2: Duman ve Aynalar

2.4K 98 30
                                    

2: Duman ve Aynalar

Konstantina Karayel, şehir efsanelerinin avcısıydı. Gedik Savaşı'ndan sonra dünyada kalan binlerce şeytani varlığın peşindeydi, elbette hiçbir şey bedava değildi. Sonuçta Konstantina da kirasını ve faturalarını ödemek zorundaydı ve doğrusu para almasa insanları kurtarmakla pek uğraşmazdı. Hangi deli, yaratıklarla savaşmaya gönüllü olurdu ki? Birazcık teşvik gerekliydi.

Konstantina bir savaş çocuğuydu. Üçüncü Dünya Savaşı'nın patlak verdiği 1999 yılında dünyaya gelmişti. Ama asıl savaş, bu sefer daha vahşi geçen dünya savaşının yol açtığı Gedik Savaşı'ydı. İnsanlık, neredeyse kendi sonlarını kendileri getirmişti. Nükleer bombalar, küresel ısınma, doğaya verilen tahribat sonucu gökyüzünde koca bir delik açılmıştı: Gedik.

Ve bu delikten dünyaya sızanlar çok da iyi niyetli değillerdi.

Gedik Savaşı tüm dünyayı birden felce uğratmıştı, devletler ne yapacaklarını bilmiyorlardı. Gökyüzündeki kocaman bir deliği nasıl kapatırdınız ki? Dahası insanüstü yaratıkların karşısında hangi ordu durabilirdi?

İnsanların bilmediği, daha doğrusu unutmaya yüz tuttuğu bir güç daha vardı: Şamanlar.

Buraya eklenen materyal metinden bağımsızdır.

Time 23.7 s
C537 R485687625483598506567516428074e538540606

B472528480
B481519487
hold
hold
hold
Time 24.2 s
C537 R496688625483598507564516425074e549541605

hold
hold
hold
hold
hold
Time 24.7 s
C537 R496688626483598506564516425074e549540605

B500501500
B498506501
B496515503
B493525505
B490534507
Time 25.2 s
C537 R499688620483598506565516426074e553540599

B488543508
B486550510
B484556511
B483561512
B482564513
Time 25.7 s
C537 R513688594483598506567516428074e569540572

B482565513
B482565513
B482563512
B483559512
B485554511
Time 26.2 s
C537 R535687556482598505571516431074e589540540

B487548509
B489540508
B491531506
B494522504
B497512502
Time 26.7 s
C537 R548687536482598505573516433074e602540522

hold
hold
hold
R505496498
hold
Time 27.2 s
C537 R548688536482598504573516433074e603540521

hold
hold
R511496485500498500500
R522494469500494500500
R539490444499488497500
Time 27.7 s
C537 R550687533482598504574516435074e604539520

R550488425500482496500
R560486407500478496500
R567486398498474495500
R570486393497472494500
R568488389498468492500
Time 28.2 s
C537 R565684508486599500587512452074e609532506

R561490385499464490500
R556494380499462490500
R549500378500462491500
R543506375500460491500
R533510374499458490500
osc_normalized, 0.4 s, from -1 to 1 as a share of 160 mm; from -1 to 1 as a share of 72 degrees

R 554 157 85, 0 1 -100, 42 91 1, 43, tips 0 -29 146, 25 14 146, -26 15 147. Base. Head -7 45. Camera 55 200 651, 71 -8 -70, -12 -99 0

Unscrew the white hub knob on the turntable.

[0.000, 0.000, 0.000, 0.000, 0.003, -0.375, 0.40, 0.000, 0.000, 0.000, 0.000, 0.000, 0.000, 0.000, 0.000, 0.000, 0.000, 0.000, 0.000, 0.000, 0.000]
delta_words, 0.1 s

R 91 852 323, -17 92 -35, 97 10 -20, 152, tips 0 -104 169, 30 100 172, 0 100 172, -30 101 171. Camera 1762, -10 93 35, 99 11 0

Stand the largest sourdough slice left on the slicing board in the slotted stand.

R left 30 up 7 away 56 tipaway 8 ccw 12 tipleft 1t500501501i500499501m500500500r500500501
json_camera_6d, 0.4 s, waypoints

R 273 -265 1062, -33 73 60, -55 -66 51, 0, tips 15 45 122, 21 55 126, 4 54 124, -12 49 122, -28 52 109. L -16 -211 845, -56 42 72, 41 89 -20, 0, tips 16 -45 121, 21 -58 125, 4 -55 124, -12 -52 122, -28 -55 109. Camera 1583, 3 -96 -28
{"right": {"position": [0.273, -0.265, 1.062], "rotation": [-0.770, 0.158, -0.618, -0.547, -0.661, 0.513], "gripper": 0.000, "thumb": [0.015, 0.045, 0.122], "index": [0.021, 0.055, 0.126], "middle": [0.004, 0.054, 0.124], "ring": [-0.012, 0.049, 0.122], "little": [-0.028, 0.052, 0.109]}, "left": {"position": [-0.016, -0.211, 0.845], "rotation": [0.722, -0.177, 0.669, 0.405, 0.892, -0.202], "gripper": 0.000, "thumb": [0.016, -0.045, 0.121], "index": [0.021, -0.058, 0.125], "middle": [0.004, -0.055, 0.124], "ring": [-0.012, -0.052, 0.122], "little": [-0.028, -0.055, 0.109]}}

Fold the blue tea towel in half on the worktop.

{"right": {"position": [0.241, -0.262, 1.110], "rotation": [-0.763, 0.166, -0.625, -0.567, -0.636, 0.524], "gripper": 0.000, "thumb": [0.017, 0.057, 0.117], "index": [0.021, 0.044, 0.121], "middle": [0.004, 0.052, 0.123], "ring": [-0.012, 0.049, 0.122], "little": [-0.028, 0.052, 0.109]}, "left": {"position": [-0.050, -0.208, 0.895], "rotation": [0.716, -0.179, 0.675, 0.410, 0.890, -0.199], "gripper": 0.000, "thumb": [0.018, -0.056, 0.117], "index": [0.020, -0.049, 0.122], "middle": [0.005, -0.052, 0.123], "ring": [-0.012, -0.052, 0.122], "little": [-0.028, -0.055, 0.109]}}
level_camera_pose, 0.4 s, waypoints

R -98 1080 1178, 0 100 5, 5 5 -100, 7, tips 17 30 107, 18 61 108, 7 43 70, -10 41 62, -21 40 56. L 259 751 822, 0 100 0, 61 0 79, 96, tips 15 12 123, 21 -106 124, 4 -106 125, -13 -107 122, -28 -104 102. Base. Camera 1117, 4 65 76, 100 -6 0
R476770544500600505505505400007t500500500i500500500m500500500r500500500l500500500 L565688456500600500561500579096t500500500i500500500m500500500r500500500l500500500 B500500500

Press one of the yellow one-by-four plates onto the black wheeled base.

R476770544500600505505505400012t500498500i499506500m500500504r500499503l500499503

Şamanlar, dünya tarihi boyunca tüm kıtalarda var olmuşlardı ve dünya üzerinden öylece yok olacak değillerdi. Gelişen çağla birlikte geriye çekilmiş, kendilerine şaman diyen sahtekârlara rağmen seslerini çıkarmamış ve varlıklarını nesilden nesile sessizce sürdürmüşlerdi. Ta ki gökyüzünde kocaman bir gedik açılana kadar. İşte o zaman doğudaki Kurultay yeniden toplanmıştı. Şamanlar yeniden yükselmiş ve Gedik Savaşı'yla oluşan yeni dünya düzeninde yerlerini almışlardı. Çünkü o gediği anca onlar kapatabilir ve şeytani varlıkları anca onlar defedebilirdi. İnsanların onlarca yıldır görmezden geldiği şamanlar, doğanın parçalanmasına göz yumamazdı.

Konstantina bir şaman değildi. Emeket ruh ona hiç gelmemişti. Ailesindeki son şaman abisiydi. Fakat Konstantina, annesinden çok şey öğrenmişti. Ece Karayel, Konstantina'nın tanıdığı en iyi şamandı.

"Şu an bununla ilgilenemem, Konstantina," dedi Ece Karayel, telefonun diğer ucundan. "Birazdan uçağa bineceğim."

"Nereye gidiyorsun?" diye sordu Konstantina. Annesiyle birlikte yaşamadığından onun hayatına çok fazla dahil olamıyordu, Ece'nin kafası estiği gibi gitmeleri de meşhurdu. Hâlâ annesiyle birlikte yaşayan abisinin de Konstantina'ya tek kelime anlattığı yoktu. İkisi de annelerine çok düşkündü ama iki kardeş, birbirlerini günahları kadar sevmezlerdi.

"Amerika'ya."

"Orada ne var?"

"Bilmiyorum. Arkadaşım aradı ve acilen gelmemi istedi, bölgede çok fazla anomali varmış."

"Anne, Sibirya'da ne olmuştu? Hızlıca anlatman lazım."

"Konstantina..." Kadın, kızının adını her zaman tam kullanırdı, asla kısaltmazdı. Bıkkınlıkla üfledikten sonra derin bir nefes aldı. "Sibirya'da ölümden başka bir şey yoktu. Bir grup insan kamp yapıyordu ve çadırlarından öylece kayboldular. Arkalarında hiç iz bırakmamışlardı. Yani gece boyunca tek kar tanesi bile düşmemişti ama karların üzerinde bir tane bile ayak izi yoktu. Biz oraya vardığımızda kamptaki tüm yaşam solmuştu. Kamplara geçici olarak ocak iyeleri verilir ama ocak iyesi yerinde yoktu."

"Sonra ne oldu? Onları buldunuz mu?"

Ece, bu sefer üzüntüyle iç çekti. "Hayır. Sırra kadem bastılar. Artık kapatmam lazım."

"Dur, bir dakika. Bu ne zaman olmuştu, anne?"

Ece, hattın ucunda düşünür gibi hımladı. "99'da."